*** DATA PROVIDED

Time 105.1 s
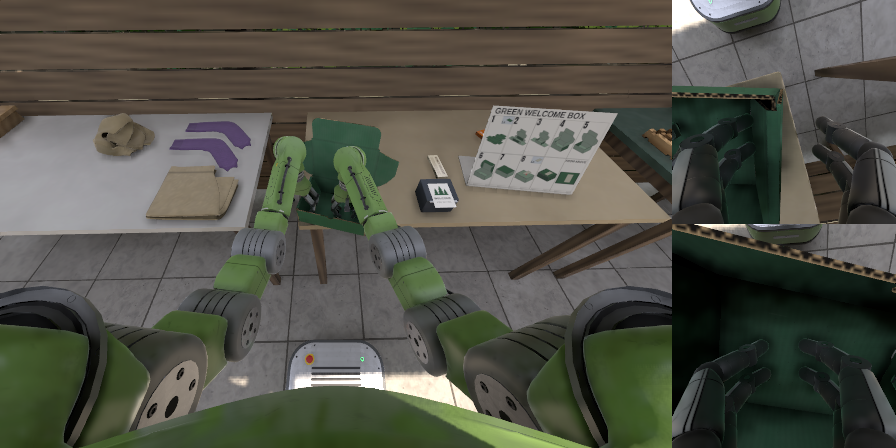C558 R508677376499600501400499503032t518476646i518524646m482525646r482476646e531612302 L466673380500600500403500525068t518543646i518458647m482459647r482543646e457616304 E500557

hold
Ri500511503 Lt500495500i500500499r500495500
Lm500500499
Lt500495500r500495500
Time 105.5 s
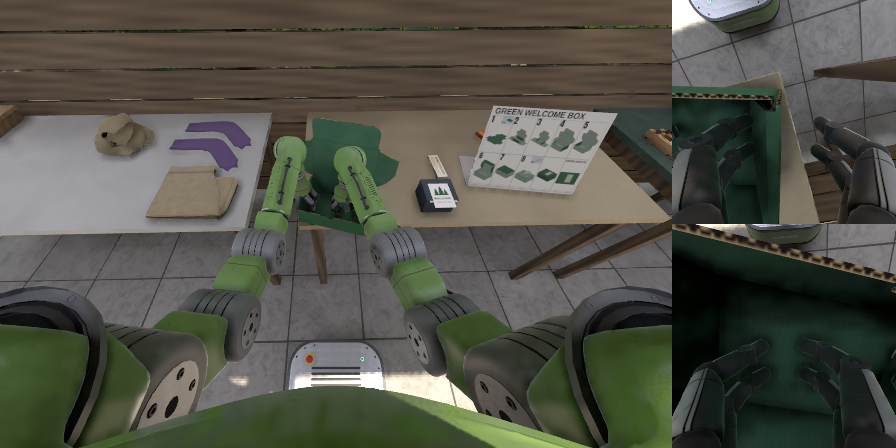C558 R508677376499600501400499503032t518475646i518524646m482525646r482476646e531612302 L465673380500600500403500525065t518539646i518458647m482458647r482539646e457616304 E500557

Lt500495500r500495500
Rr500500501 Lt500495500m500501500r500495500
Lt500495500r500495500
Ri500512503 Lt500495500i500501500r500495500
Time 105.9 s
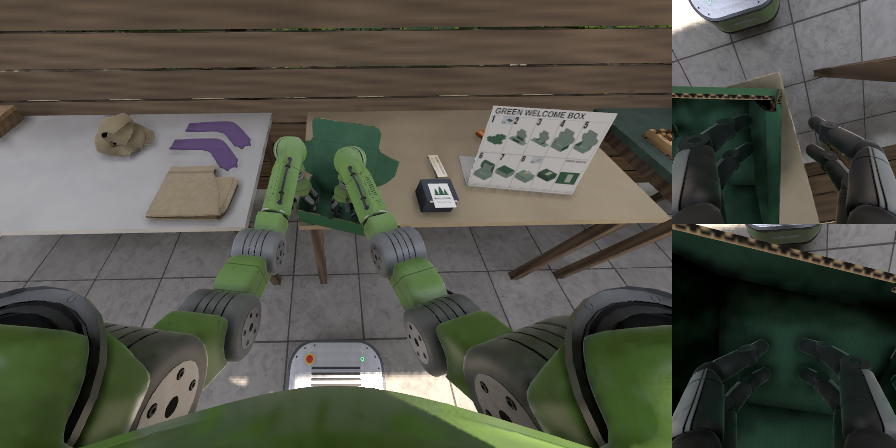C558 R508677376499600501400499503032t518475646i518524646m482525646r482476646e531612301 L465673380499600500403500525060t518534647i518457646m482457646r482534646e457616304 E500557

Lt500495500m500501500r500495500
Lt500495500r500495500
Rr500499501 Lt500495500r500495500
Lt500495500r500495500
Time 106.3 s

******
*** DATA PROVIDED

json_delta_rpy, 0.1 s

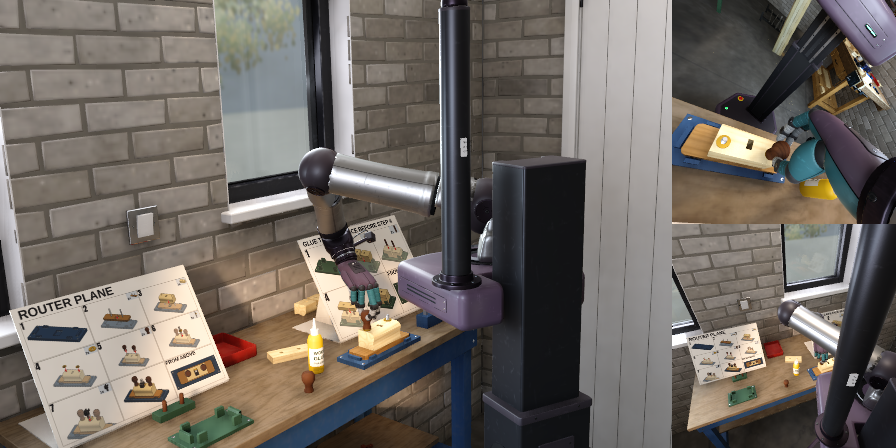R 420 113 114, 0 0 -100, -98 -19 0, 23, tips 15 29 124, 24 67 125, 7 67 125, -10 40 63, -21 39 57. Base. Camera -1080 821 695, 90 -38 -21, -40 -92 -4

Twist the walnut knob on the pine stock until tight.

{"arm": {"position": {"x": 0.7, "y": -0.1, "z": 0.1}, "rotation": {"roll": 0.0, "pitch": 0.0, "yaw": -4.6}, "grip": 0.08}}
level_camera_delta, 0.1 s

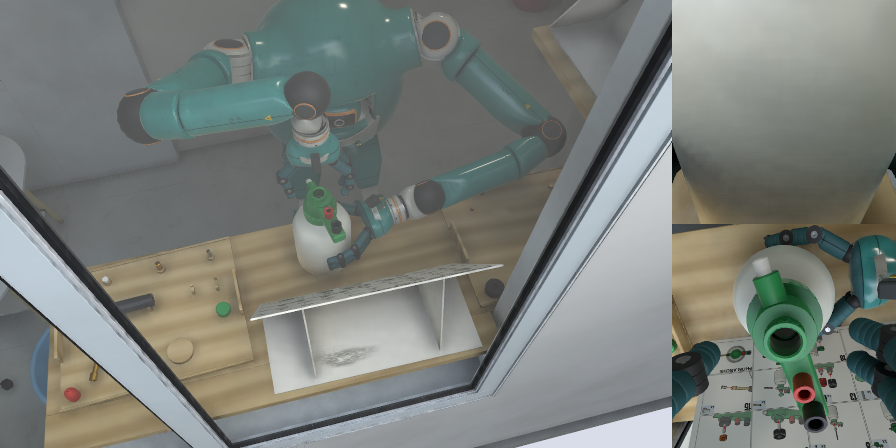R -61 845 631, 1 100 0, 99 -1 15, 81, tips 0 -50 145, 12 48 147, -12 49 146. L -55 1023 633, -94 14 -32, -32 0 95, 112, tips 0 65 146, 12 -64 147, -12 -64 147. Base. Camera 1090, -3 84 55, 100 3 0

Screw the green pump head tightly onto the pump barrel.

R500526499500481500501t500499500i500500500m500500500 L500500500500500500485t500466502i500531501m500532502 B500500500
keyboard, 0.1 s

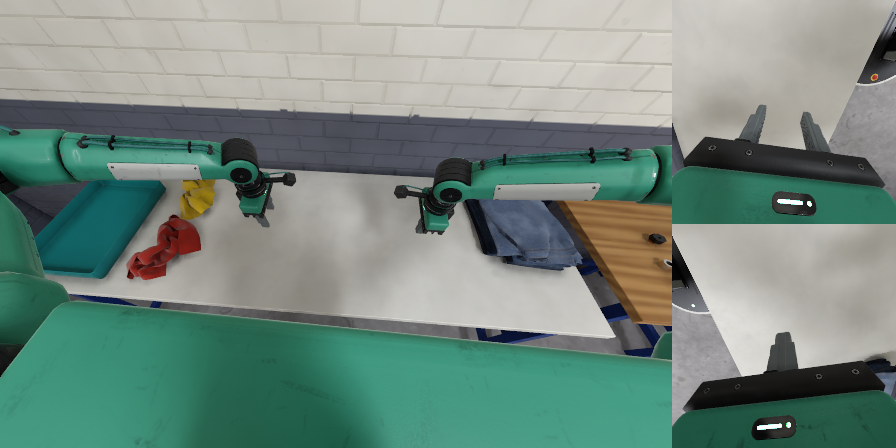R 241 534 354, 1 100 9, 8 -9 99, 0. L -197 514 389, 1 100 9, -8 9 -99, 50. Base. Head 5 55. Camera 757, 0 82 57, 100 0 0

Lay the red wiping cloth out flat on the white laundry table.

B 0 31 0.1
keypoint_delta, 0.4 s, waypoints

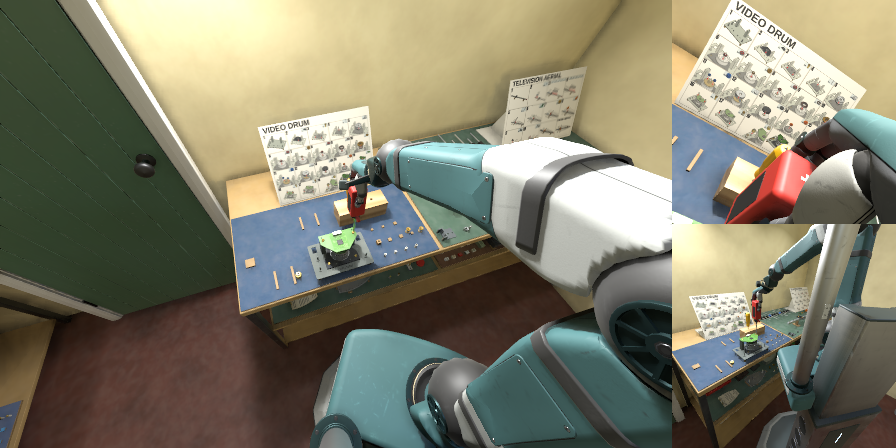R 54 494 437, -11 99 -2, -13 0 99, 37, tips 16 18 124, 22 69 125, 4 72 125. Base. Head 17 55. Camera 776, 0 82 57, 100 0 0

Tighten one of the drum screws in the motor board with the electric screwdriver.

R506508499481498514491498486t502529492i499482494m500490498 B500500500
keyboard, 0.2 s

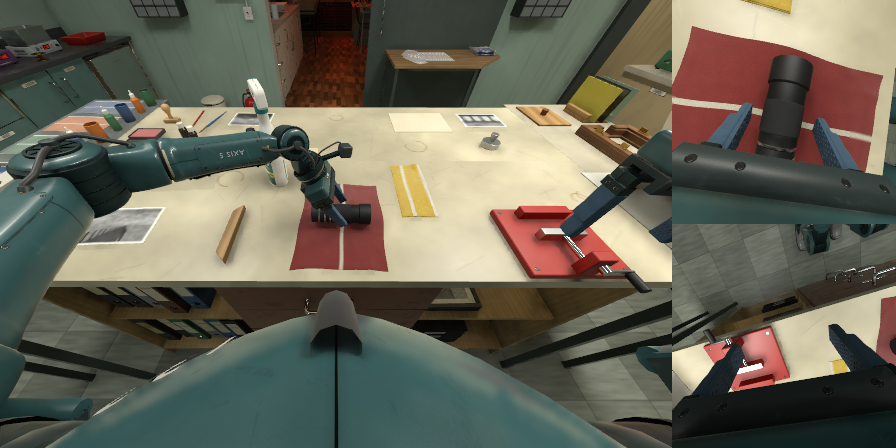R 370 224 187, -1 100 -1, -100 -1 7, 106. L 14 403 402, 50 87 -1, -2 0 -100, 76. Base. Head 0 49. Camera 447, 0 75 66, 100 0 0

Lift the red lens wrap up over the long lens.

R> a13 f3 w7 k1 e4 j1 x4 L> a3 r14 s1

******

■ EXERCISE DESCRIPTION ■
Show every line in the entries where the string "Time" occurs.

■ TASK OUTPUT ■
Time 105.1 s
Time 105.5 s
Time 105.9 s
Time 106.3 s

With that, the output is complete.